3. Por Auto de Vista de 7 de noviembre de 2001, los Vocales recurridos resuelven la apelación confirmando el Auto de 6 de marzo de 2001, con la modificación de regular el honorario profesional en la suma de $US. 525.- que debe cancelar el Club Wilstermann a favor del ejecutante; sin lugar al honorario del apoderado, bajo el argumento de que dicho Tribunal tenía evidencia de que antes del pronunciamiento de la sentencia de primera instancia el Club ejecutado pagó al ejecutante la suma de $US. 3500 (fs. 4).
Considerando: Que la protección de la garantía constitucional que el Amparo conlleva está sujeta a determinados presupuestos, uno de ellos es que el recurrente esté legitimado para impugnar el acto u omisión reclamado. Así el art. 19-II de la Constitución Política del Estado dispone que el Recurso de Amparo debe ser interpuesto por la persona agraviada o por otra a su nombre con poder suficiente; en tal virtud, la legitimación activa en el Amparo corresponde al afectado que directamente acredita interés en el asunto y en quien recaen las consecuencias jurídicas de la resolución o acto de la autoridad que se impugna.

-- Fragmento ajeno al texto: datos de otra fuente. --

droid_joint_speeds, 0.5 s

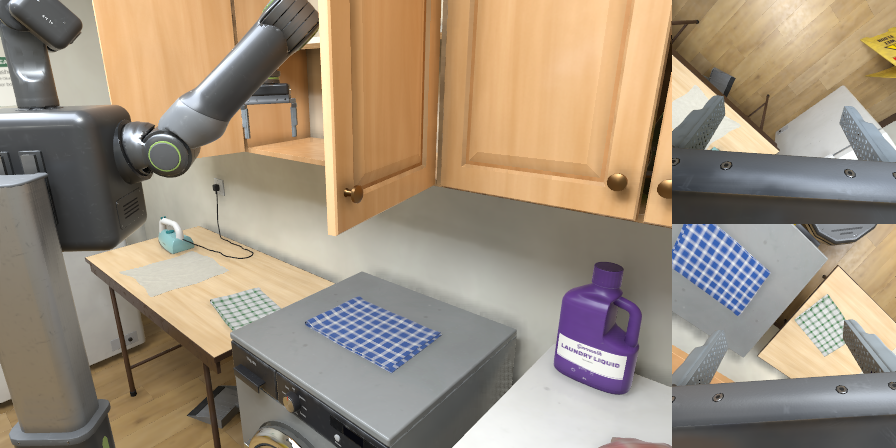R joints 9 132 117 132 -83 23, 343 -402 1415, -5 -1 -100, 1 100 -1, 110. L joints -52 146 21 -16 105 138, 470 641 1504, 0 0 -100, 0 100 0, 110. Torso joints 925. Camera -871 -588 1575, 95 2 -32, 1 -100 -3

El art. 194 del Código de Procedimiento Civil señala que las disposiciones de la sentencia sólo comprenderán a las partes que intervienen en el proceso y a las que trajeren o derivaren sus derechos de aquella. Por su parte, el art. 199 de la misma disposición legal al referirse al alcance de las costas señala que las costas del proceso comprenderán los diversos gastos justificados y necesarios hechos por la parte victoriosa, tales como papel sellado, timbres y otros reconocidos por el arancel de derechos procesales. Asimismo comprende el honorario del abogado y el salario de las personas a las que se refiere el párrafo II del art. 51 de la misma disposición legal.
En el caso que se analiza, el recurrente efectivamente actuó como abogado y apoderado de Isaac Mollinedo dentro del proceso ejecutivo seguido por éste ultimo contra el Club deportivo “Wilstermann”, proceso en el que se dictó sentencia declarando probada la demanda, con costas a favor del ejecutante. Ello implica que la regulación de las costas y su pago sólo pueden ser reclamadas por el ejecutante en forma personal o a través de apoderado con poder suficiente, como se lo ha ido haciendo dentro del proceso. Sin embargo, al presente el monto del honorario profesional que es objeto del presente Recurso, no puede ser reclamado directamente por el ahora recurrente al no tener personería para el efecto, pues no podemos dejar de lado que los honorarios profesionales del abogado, en virtud al art. 199 del Código de Procedimiento Civil antes citado forman parte de las costas que corresponden -en este caso- al ejecutante, no al abogado, por lo que es evidente la impersonería del recurrente para la interposición del presente Recurso circunstancia que impide a este Tribunal a analizar el fondo de la problemática debiendo declarar la improcedencia del Recurso.